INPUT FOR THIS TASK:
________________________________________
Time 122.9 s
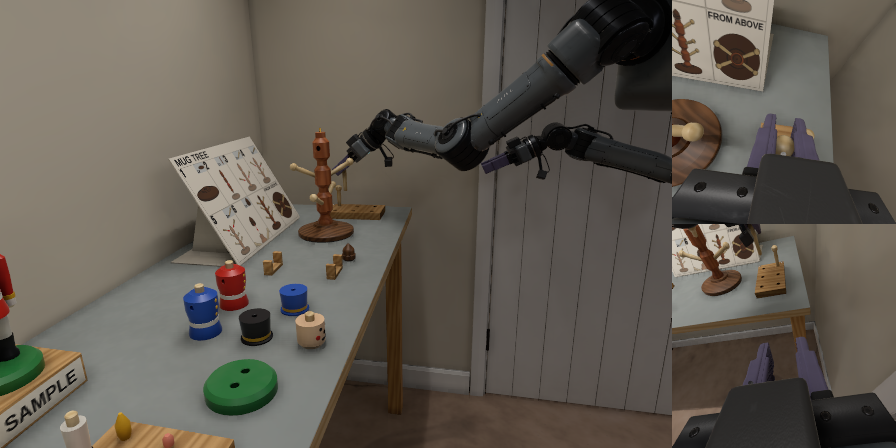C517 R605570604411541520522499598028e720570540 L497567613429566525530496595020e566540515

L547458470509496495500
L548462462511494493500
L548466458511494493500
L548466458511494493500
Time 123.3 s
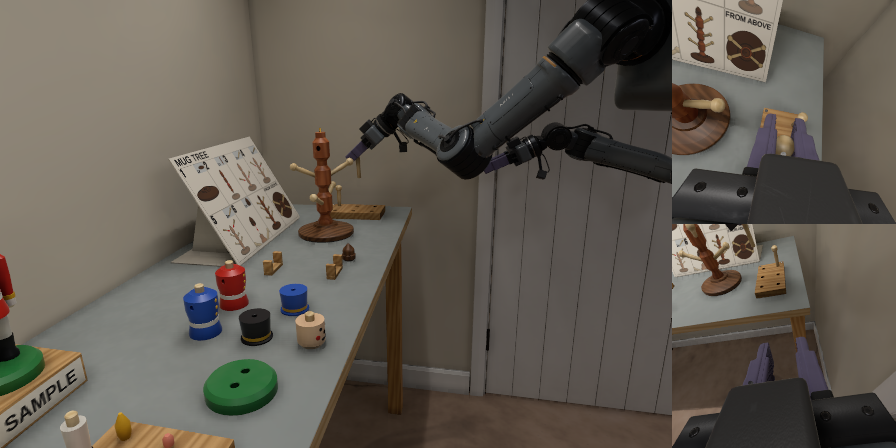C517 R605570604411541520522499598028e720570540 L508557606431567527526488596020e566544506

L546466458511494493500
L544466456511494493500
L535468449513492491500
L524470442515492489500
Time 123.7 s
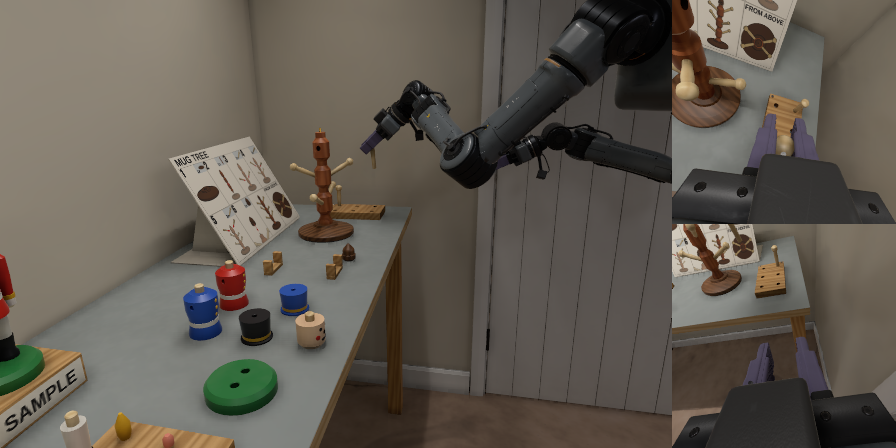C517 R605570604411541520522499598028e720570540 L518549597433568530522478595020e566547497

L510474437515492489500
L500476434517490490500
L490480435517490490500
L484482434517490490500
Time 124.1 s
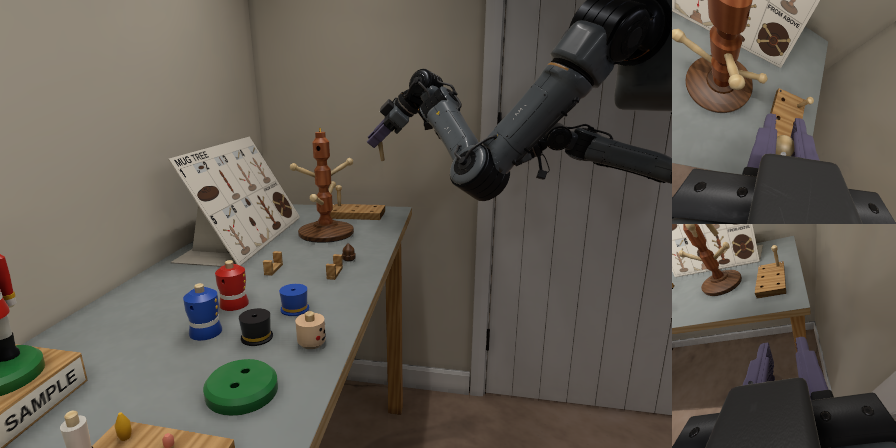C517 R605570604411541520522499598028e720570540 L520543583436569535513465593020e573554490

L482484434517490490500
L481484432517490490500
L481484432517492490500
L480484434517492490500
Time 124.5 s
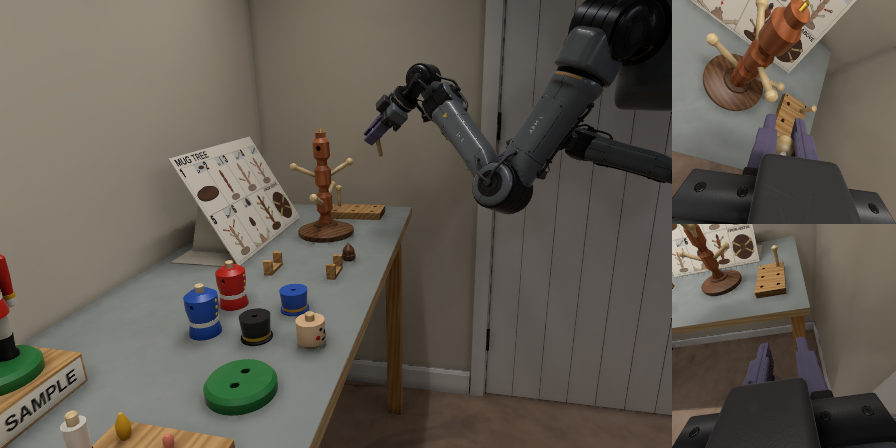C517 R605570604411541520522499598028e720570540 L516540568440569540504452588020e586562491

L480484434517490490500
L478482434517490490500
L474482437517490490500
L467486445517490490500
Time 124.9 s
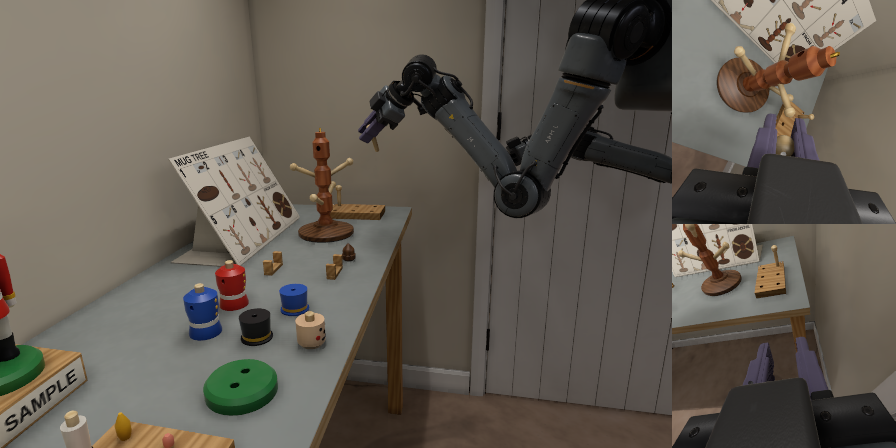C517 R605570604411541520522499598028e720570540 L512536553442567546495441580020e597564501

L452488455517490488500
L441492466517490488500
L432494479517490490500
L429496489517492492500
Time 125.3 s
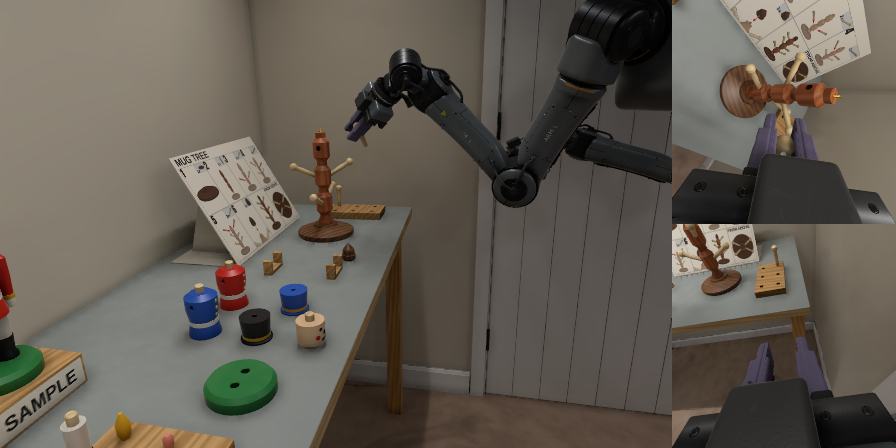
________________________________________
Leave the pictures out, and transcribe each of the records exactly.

Time 122.9 s
C517 R605570604411541520522499598028e720570540 L497567613429566525530496595020e566540515

L547458470509496495500
L548462462511494493500
L548466458511494493500
L548466458511494493500
Time 123.3 s
C517 R605570604411541520522499598028e720570540 L508557606431567527526488596020e566544506

L546466458511494493500
L544466456511494493500
L535468449513492491500
L524470442515492489500
Time 123.7 s
C517 R605570604411541520522499598028e720570540 L518549597433568530522478595020e566547497

L510474437515492489500
L500476434517490490500
L490480435517490490500
L484482434517490490500
Time 124.1 s
C517 R605570604411541520522499598028e720570540 L520543583436569535513465593020e573554490

L482484434517490490500
L481484432517490490500
L481484432517492490500
L480484434517492490500
Time 124.5 s
C517 R605570604411541520522499598028e720570540 L516540568440569540504452588020e586562491

L480484434517490490500
L478482434517490490500
L474482437517490490500
L467486445517490490500
Time 124.9 s
C517 R605570604411541520522499598028e720570540 L512536553442567546495441580020e597564501

L452488455517490488500
L441492466517490488500
L432494479517490490500
L429496489517492492500
Time 125.3 s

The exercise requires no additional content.